I primi campi di lavoro vengono creati subito dopo la seconda guerra mondiale per isolare i potenziali nemici della rivoluzione: proprietari terrieri, collaborazionisti dei giapponesi, leader religiosi e familiari di persone incarcerate dopo la divisione sovietico-americana del Paese in due. Altre purghe nel partito, dal dopoguena a oggi, coincidono con lo sviluppo del culto della personalità del leader nordcoreano, e poi di suo figlio Kim Jong Il. Da metà degli anni 90 c'è stato un crollo del sistema produttivo. E ai prigionieri politici si sono aggiunti i tanti detenuti dei campi di rieducazione, catturati perché espatriavano in Cina in cerca di cibo. La rieducazione consiste nella memorizzazione forzata dei discorsi di Kim Il Sung e di Kim Jong Il in sessioni di autocritica serale dopo un giorno di lavoro.
Si finisce nei campi di rieducazione anche per reati meno gravi come, per esempio, le transazioni economiche private o l'inefficienza dei dirigenti statali. Soon Ok Le è una ex dirigente statale e ha vissuto sette anni in un campo di rieducazione. "Sono stata imprigionata nel campo di pulizia mentale di Kaechon, nella provincia di Pyungbul, dal 1987 al 1993. Ero la dirigente dell'ufficio statale che controllava la distribuzione di cibo alla popolazione.
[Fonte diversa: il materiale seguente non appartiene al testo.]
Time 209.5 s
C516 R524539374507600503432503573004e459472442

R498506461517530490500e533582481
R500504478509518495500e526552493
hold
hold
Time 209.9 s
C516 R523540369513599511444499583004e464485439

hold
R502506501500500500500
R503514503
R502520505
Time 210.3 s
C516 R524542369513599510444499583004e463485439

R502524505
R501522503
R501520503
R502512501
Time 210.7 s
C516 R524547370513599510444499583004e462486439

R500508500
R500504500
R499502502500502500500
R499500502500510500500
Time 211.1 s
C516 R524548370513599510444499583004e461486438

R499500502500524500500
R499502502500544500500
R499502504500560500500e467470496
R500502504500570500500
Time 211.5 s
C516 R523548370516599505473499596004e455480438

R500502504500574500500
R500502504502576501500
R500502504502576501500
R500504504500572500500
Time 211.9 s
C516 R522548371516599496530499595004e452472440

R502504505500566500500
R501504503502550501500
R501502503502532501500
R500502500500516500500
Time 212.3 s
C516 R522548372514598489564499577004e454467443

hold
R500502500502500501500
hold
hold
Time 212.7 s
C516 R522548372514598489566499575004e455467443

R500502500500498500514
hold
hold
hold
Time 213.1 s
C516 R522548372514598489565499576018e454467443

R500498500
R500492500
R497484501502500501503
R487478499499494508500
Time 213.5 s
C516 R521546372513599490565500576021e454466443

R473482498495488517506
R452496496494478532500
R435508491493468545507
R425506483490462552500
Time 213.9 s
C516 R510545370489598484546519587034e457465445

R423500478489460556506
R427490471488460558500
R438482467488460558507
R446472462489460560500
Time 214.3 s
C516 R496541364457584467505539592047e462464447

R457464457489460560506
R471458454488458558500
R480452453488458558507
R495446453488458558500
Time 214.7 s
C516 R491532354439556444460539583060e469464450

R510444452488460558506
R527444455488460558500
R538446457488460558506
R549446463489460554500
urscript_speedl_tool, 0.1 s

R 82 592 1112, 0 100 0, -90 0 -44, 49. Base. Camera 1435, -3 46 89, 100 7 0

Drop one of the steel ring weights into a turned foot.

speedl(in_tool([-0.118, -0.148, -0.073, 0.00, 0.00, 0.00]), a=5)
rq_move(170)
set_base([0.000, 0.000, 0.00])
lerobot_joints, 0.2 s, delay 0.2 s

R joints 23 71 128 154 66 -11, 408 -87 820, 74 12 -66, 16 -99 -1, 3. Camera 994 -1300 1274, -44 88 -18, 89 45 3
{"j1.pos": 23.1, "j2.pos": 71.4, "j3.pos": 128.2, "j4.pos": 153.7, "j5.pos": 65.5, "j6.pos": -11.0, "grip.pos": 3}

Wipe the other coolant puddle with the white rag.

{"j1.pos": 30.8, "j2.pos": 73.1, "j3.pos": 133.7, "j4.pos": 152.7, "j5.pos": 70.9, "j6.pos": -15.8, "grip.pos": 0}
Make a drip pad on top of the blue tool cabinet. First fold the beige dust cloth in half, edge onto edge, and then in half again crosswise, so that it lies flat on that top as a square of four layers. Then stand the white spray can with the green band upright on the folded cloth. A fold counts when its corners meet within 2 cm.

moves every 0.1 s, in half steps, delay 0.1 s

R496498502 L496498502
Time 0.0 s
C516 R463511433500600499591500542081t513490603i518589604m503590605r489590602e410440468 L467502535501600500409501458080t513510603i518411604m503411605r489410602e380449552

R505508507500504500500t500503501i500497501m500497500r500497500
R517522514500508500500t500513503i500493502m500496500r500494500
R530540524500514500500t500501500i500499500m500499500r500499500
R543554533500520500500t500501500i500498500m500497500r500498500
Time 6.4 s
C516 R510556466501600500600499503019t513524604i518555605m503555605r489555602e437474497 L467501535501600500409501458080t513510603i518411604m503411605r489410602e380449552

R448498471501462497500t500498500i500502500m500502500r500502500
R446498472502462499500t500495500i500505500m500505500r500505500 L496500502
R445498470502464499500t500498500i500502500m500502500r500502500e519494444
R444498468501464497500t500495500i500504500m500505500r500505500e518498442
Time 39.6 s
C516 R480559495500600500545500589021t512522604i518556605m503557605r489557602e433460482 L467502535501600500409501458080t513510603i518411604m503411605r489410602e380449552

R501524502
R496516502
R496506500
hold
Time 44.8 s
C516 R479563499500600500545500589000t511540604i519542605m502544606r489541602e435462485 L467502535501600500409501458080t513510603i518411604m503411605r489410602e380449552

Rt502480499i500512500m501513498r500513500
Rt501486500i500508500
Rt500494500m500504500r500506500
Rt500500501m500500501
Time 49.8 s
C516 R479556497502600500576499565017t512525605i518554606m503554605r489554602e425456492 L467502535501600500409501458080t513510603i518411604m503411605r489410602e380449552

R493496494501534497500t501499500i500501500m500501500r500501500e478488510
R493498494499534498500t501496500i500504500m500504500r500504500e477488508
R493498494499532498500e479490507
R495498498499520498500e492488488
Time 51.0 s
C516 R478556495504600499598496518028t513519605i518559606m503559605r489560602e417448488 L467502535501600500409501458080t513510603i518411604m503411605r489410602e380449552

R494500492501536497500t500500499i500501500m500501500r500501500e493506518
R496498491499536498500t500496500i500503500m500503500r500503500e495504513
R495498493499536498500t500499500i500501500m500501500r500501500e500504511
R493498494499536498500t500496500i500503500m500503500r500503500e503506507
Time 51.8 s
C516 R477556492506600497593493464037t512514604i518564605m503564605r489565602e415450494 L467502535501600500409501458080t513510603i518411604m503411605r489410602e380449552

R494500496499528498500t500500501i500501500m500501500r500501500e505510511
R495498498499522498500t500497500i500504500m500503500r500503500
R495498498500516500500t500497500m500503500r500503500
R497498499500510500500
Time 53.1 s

Sono stata arrestata perché da quando l'economia del Paese era caduta in recessione il sistema di distribuzione non funzionava più: non c'era niente da distribuire".
Nel gulag di Kaechon sono rinchiusi 6mila prigionieri. "Le guardie ci dicevano: "Voi non avete diritti. Dovete pensare di essere delle bestie, degli animali altrimenti non sopravviverete". Per sette anni ho mangiato solo mais bollito e lavorato negli altiforni di un'acciaieria. Eravamo trattati davvero come bestie. Ho visto tante vittime, centinaia di morti uccisi dai test per le armi chimiche. Uscita dal campo, appena ho potuto sono scappata. La Corea del Nord è un inferno sulla terra. Non ci si può vivere".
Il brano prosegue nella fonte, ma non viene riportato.